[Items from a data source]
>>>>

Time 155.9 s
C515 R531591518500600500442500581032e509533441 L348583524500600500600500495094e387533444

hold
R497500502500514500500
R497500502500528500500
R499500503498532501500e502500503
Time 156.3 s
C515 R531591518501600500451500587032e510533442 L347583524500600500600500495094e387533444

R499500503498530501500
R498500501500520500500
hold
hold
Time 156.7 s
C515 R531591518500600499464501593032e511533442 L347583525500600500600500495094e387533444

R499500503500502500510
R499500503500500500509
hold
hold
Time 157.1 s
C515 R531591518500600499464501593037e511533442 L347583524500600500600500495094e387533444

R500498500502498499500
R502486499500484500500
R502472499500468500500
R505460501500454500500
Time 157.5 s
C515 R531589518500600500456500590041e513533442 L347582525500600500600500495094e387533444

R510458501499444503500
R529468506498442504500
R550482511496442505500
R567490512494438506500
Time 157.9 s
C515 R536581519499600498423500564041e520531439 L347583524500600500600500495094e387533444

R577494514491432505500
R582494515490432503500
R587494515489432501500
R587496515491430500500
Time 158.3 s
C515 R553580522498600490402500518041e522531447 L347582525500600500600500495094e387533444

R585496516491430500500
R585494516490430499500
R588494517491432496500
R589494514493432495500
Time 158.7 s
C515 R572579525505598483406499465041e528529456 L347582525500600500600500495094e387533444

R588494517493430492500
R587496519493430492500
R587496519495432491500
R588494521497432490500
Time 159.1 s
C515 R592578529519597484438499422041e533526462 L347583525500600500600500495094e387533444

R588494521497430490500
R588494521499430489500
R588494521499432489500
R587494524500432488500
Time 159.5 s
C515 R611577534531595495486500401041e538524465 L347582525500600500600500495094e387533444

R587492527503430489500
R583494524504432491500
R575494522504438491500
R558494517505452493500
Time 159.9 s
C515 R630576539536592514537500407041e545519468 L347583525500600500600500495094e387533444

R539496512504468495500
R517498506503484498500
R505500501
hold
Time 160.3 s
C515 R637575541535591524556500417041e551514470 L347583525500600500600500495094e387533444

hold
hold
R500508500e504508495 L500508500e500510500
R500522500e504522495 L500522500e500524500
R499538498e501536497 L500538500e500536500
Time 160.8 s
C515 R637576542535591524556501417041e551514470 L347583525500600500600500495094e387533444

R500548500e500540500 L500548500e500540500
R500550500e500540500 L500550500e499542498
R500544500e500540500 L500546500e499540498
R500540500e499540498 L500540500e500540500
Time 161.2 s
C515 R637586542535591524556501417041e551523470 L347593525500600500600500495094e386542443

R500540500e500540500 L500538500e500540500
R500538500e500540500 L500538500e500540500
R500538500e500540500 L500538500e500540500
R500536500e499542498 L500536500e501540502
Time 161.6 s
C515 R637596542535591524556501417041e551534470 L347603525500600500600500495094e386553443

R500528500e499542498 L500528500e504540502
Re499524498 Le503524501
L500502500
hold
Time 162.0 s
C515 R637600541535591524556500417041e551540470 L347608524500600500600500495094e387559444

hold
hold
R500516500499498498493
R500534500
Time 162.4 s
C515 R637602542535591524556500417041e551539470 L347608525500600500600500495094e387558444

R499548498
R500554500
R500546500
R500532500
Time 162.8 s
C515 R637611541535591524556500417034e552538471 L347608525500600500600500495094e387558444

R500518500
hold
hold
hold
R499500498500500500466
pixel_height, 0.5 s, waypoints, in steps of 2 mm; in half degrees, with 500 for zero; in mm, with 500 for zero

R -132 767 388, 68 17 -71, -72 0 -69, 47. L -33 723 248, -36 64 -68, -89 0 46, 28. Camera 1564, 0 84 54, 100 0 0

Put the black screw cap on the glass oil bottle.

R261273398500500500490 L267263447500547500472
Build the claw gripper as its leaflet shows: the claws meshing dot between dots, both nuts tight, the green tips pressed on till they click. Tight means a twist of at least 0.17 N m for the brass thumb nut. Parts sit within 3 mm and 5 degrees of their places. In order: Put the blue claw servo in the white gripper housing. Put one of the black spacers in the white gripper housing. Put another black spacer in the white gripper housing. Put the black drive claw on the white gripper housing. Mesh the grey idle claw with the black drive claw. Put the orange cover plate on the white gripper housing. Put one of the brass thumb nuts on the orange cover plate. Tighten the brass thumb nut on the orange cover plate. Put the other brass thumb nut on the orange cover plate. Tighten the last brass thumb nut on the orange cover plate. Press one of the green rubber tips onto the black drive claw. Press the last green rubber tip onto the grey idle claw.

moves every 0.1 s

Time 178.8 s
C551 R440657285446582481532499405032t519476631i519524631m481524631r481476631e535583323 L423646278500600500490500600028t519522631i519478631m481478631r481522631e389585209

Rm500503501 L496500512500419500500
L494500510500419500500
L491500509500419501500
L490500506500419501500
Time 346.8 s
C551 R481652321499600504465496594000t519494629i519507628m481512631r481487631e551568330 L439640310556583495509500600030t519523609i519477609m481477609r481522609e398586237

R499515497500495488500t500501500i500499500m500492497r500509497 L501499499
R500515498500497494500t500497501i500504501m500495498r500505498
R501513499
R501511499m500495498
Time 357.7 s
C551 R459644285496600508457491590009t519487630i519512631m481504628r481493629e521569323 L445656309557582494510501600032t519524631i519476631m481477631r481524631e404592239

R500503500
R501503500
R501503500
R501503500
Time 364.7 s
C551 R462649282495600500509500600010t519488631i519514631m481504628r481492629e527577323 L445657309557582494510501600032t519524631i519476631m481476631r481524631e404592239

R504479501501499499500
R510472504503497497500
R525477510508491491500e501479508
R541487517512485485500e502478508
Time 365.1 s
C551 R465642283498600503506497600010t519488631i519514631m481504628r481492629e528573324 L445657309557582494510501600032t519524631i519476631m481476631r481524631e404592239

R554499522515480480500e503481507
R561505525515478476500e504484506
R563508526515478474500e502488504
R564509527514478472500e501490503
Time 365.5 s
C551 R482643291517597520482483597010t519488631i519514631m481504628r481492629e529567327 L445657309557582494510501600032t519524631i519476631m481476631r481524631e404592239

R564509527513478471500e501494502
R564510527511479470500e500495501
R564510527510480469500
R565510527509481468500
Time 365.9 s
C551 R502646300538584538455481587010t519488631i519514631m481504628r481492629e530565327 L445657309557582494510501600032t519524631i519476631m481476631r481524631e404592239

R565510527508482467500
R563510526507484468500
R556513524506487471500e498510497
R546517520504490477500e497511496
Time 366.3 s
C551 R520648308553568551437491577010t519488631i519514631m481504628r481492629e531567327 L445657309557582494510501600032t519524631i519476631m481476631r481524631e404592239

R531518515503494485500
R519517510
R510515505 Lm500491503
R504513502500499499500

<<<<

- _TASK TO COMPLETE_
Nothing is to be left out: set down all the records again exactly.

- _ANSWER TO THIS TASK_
Time 155.9 s
C515 R531591518500600500442500581032e509533441 L348583524500600500600500495094e387533444

hold
R497500502500514500500
R497500502500528500500
R499500503498532501500e502500503
Time 156.3 s
C515 R531591518501600500451500587032e510533442 L347583524500600500600500495094e387533444

R499500503498530501500
R498500501500520500500
hold
hold
Time 156.7 s
C515 R531591518500600499464501593032e511533442 L347583525500600500600500495094e387533444

R499500503500502500510
R499500503500500500509
hold
hold
Time 157.1 s
C515 R531591518500600499464501593037e511533442 L347583524500600500600500495094e387533444

R500498500502498499500
R502486499500484500500
R502472499500468500500
R505460501500454500500
Time 157.5 s
C515 R531589518500600500456500590041e513533442 L347582525500600500600500495094e387533444

R510458501499444503500
R529468506498442504500
R550482511496442505500
R567490512494438506500
Time 157.9 s
C515 R536581519499600498423500564041e520531439 L347583524500600500600500495094e387533444

R577494514491432505500
R582494515490432503500
R587494515489432501500
R587496515491430500500
Time 158.3 s
C515 R553580522498600490402500518041e522531447 L347582525500600500600500495094e387533444

R585496516491430500500
R585494516490430499500
R588494517491432496500
R589494514493432495500
Time 158.7 s
C515 R572579525505598483406499465041e528529456 L347582525500600500600500495094e387533444

R588494517493430492500
R587496519493430492500
R587496519495432491500
R588494521497432490500
Time 159.1 s
C515 R592578529519597484438499422041e533526462 L347583525500600500600500495094e387533444

R588494521497430490500
R588494521499430489500
R588494521499432489500
R587494524500432488500
Time 159.5 s
C515 R611577534531595495486500401041e538524465 L347582525500600500600500495094e387533444

R587492527503430489500
R583494524504432491500
R575494522504438491500
R558494517505452493500
Time 159.9 s
C515 R630576539536592514537500407041e545519468 L347583525500600500600500495094e387533444

R539496512504468495500
R517498506503484498500
R505500501
hold
Time 160.3 s
C515 R637575541535591524556500417041e551514470 L347583525500600500600500495094e387533444

hold
hold
R500508500e504508495 L500508500e500510500
R500522500e504522495 L500522500e500524500
R499538498e501536497 L500538500e500536500
Time 160.8 s
C515 R637576542535591524556501417041e551514470 L347583525500600500600500495094e387533444

R500548500e500540500 L500548500e500540500
R500550500e500540500 L500550500e499542498
R500544500e500540500 L500546500e499540498
R500540500e499540498 L500540500e500540500
Time 161.2 s
C515 R637586542535591524556501417041e551523470 L347593525500600500600500495094e386542443

R500540500e500540500 L500538500e500540500
R500538500e500540500 L500538500e500540500
R500538500e500540500 L500538500e500540500
R500536500e499542498 L500536500e501540502
Time 161.6 s
C515 R637596542535591524556501417041e551534470 L347603525500600500600500495094e386553443

R500528500e499542498 L500528500e504540502
Re499524498 Le503524501
L500502500
hold
Time 162.0 s
C515 R637600541535591524556500417041e551540470 L347608524500600500600500495094e387559444

hold
hold
R500516500499498498493
R500534500
Time 162.4 s
C515 R637602542535591524556500417041e551539470 L347608525500600500600500495094e387558444

R499548498
R500554500
R500546500
R500532500
Time 162.8 s
C515 R637611541535591524556500417034e552538471 L347608525500600500600500495094e387558444

R500518500
hold
hold
hold
R499500498500500500466
pixel_height, 0.5 s, waypoints, in steps of 2 mm; in half degrees, with 500 for zero; in mm, with 500 for zero

R -132 767 388, 68 17 -71, -72 0 -69, 47. L -33 723 248, -36 64 -68, -89 0 46, 28. Camera 1564, 0 84 54, 100 0 0

Put the black screw cap on the glass oil bottle.

R261273398500500500490 L267263447500547500472
Build the claw gripper as its leaflet shows: the claws meshing dot between dots, both nuts tight, the green tips pressed on till they click. Tight means a twist of at least 0.17 N m for the brass thumb nut. Parts sit within 3 mm and 5 degrees of their places. In order: Put the blue claw servo in the white gripper housing. Put one of the black spacers in the white gripper housing. Put another black spacer in the white gripper housing. Put the black drive claw on the white gripper housing. Mesh the grey idle claw with the black drive claw. Put the orange cover plate on the white gripper housing. Put one of the brass thumb nuts on the orange cover plate. Tighten the brass thumb nut on the orange cover plate. Put the other brass thumb nut on the orange cover plate. Tighten the last brass thumb nut on the orange cover plate. Press one of the green rubber tips onto the black drive claw. Press the last green rubber tip onto the grey idle claw.

moves every 0.1 s

Time 178.8 s
C551 R440657285446582481532499405032t519476631i519524631m481524631r481476631e535583323 L423646278500600500490500600028t519522631i519478631m481478631r481522631e389585209

Rm500503501 L496500512500419500500
L494500510500419500500
L491500509500419501500
L490500506500419501500
Time 346.8 s
C551 R481652321499600504465496594000t519494629i519507628m481512631r481487631e551568330 L439640310556583495509500600030t519523609i519477609m481477609r481522609e398586237

R499515497500495488500t500501500i500499500m500492497r500509497 L501499499
R500515498500497494500t500497501i500504501m500495498r500505498
R501513499
R501511499m500495498
Time 357.7 s
C551 R459644285496600508457491590009t519487630i519512631m481504628r481493629e521569323 L445656309557582494510501600032t519524631i519476631m481477631r481524631e404592239

R500503500
R501503500
R501503500
R501503500
Time 364.7 s
C551 R462649282495600500509500600010t519488631i519514631m481504628r481492629e527577323 L445657309557582494510501600032t519524631i519476631m481476631r481524631e404592239

R504479501501499499500
R510472504503497497500
R525477510508491491500e501479508
R541487517512485485500e502478508
Time 365.1 s
C551 R465642283498600503506497600010t519488631i519514631m481504628r481492629e528573324 L445657309557582494510501600032t519524631i519476631m481476631r481524631e404592239

R554499522515480480500e503481507
R561505525515478476500e504484506
R563508526515478474500e502488504
R564509527514478472500e501490503
Time 365.5 s
C551 R482643291517597520482483597010t519488631i519514631m481504628r481492629e529567327 L445657309557582494510501600032t519524631i519476631m481476631r481524631e404592239

R564509527513478471500e501494502
R564510527511479470500e500495501
R564510527510480469500
R565510527509481468500
Time 365.9 s
C551 R502646300538584538455481587010t519488631i519514631m481504628r481492629e530565327 L445657309557582494510501600032t519524631i519476631m481476631r481524631e404592239

R565510527508482467500
R563510526507484468500
R556513524506487471500e498510497
R546517520504490477500e497511496
Time 366.3 s
C551 R520648308553568551437491577010t519488631i519514631m481504628r481492629e531567327 L445657309557582494510501600032t519524631i519476631m481476631r481524631e404592239

R531518515503494485500
R519517510
R510515505 Lm500491503
R504513502500499499500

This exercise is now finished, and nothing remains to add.